I'm trying to do some basic reading-in on Georgia state Assembly races; one in particular, actually. I’ve never been to Georgia; I have a few contacts in Georgia politics and some sense of underlying demographic and political conditions, and, like, I can find it on a map, but… that doesn’t mean much.
“Back to basics” being the order of the day, here’s what I have:
Up front, I think as with Alabama, it’s very easy to read this wrong as an outsider - especially a non-Black outsider, given the state is 36% Black folks (better than two and a half times the national baseline) and anti-Blackness is a historical third rail in every Southern state; so we should restrict ourselves to very basic observations, just enough so that we can listen to someone tell us what’s happening and not be, like, totally stupid about it.

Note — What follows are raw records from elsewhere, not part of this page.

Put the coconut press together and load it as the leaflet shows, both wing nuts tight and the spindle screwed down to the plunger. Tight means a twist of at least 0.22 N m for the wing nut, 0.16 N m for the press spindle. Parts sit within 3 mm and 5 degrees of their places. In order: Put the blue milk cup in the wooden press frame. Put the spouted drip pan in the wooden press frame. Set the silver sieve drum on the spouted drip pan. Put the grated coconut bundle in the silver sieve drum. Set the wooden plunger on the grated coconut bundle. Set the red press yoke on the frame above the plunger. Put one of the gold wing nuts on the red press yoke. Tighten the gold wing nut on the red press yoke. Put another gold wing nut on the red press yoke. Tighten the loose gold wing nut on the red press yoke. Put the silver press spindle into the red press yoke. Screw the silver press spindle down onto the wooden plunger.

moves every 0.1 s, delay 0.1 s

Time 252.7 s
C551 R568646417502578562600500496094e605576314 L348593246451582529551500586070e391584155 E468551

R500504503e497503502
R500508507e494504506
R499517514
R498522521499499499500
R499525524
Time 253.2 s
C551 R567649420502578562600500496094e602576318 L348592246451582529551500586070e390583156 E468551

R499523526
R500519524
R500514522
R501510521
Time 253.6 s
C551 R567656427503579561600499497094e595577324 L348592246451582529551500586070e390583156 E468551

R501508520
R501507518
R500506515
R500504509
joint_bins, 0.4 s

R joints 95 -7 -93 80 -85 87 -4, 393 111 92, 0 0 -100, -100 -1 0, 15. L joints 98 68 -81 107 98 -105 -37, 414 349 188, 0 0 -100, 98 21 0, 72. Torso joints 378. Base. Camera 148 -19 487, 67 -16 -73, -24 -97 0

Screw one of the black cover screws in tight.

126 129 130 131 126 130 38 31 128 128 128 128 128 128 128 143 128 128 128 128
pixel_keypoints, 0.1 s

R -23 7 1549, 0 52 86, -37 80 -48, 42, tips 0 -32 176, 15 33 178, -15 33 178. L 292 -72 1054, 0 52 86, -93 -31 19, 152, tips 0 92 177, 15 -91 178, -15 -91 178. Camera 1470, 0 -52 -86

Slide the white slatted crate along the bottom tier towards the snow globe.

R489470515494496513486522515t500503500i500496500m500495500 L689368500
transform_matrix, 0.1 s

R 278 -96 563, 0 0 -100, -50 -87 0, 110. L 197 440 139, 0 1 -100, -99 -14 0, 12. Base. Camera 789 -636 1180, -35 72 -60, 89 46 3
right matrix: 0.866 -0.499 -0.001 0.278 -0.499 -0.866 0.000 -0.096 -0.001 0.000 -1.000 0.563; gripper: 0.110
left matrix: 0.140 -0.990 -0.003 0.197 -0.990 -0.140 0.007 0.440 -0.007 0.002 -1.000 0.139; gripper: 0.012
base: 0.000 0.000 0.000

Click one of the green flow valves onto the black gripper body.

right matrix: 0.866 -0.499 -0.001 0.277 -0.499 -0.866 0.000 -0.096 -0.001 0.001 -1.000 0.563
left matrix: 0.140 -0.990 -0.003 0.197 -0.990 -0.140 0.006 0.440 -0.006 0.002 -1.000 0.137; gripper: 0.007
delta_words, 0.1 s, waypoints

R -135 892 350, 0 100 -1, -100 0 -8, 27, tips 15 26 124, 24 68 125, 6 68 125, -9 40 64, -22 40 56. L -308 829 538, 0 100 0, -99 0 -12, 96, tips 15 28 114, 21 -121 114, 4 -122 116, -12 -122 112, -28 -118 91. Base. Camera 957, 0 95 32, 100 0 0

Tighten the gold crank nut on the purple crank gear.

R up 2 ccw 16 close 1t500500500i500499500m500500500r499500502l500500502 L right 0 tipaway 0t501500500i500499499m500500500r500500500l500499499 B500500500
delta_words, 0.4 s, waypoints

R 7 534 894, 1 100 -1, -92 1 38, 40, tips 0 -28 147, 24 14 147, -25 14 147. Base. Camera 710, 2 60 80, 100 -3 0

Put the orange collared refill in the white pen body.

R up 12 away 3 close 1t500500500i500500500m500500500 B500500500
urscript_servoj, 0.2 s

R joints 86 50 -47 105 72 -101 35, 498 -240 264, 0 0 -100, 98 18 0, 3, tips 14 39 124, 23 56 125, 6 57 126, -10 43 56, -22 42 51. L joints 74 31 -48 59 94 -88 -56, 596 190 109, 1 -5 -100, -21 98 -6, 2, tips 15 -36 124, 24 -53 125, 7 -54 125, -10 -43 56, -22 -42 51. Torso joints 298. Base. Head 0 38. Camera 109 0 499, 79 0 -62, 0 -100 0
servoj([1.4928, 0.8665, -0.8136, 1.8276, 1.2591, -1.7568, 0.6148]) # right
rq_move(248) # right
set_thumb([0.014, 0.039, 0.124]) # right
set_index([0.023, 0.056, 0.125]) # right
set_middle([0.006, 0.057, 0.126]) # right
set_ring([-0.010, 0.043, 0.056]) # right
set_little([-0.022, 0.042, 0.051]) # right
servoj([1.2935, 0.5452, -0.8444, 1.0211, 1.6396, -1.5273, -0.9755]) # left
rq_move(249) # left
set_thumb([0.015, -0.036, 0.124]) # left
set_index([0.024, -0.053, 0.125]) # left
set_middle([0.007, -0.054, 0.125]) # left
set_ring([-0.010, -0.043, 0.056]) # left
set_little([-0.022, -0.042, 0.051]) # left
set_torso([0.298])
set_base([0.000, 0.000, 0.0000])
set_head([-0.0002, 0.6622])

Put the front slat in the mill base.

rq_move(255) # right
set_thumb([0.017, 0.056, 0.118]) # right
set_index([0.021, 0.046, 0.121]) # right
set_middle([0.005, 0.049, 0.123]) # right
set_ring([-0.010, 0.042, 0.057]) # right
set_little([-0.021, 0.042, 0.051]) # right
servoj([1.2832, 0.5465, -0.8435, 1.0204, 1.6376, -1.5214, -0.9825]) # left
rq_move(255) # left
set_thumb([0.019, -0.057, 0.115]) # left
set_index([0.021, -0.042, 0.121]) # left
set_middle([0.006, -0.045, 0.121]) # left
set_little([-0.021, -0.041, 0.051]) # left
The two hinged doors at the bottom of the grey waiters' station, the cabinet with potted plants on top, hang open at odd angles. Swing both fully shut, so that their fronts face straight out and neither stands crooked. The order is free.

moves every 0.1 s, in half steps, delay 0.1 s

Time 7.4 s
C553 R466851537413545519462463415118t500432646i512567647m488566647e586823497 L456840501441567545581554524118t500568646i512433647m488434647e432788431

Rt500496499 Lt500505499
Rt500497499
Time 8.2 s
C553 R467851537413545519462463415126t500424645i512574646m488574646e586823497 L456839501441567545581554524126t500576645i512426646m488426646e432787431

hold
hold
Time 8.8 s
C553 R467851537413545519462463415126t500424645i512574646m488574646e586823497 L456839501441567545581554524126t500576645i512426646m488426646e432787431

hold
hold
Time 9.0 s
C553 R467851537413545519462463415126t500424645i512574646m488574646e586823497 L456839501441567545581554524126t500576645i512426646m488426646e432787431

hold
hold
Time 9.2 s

It’s going to be a lot easier if we don’t have to unlearn things when we talk to people, so let’s keep it limited to broad strokes as much as possible.
Statewide social indicators start out somewhat troubling, not “failed-state” troubling like Alabama or Mississippi, but still eyebrow-raising.
Georgia’s infant mortality rate is 6.12 per 1,000 live births according to the CDC; that’s the 15th worst IMR in the country.
COVID vaccination rates stand at 67.6%, very near the global average, but substantially below other American states. Becker Hospital Review ranks it 44th.
In America, mass incarceration is such a massive industry (it’s highly privatized) that it’s a demographic factor, and Georgia is no different; its incarceration rate of 968 per 100,000 people as of late 2021 makes it one of the highest in the country. A total of 102,000 people in Georgia are incarcerated, or roughly one percent of Georgia’s entire population.
Georgia’s Gini coefficient is 0.479 as of late 2021, which is the ninth-highest in the country, but fairly in line with other American states.
A population heatmap of Georgia suggests very, very rough outlines of the terrain we’re looking at.
Again, similar to Alabama, we’re looking at a couple large population centers and significant tracts of low-density land. Population density maps clearly but somewhat untidily onto partisanship - specifically, Presidential election outcome - which is, again, a familiar pattern in American states.
At a very gross level, zooming all the way out on political party strength graphs, we can discern a fairly familiar blue-to-red pattern, starting with Federal offices then extending throughout state offices.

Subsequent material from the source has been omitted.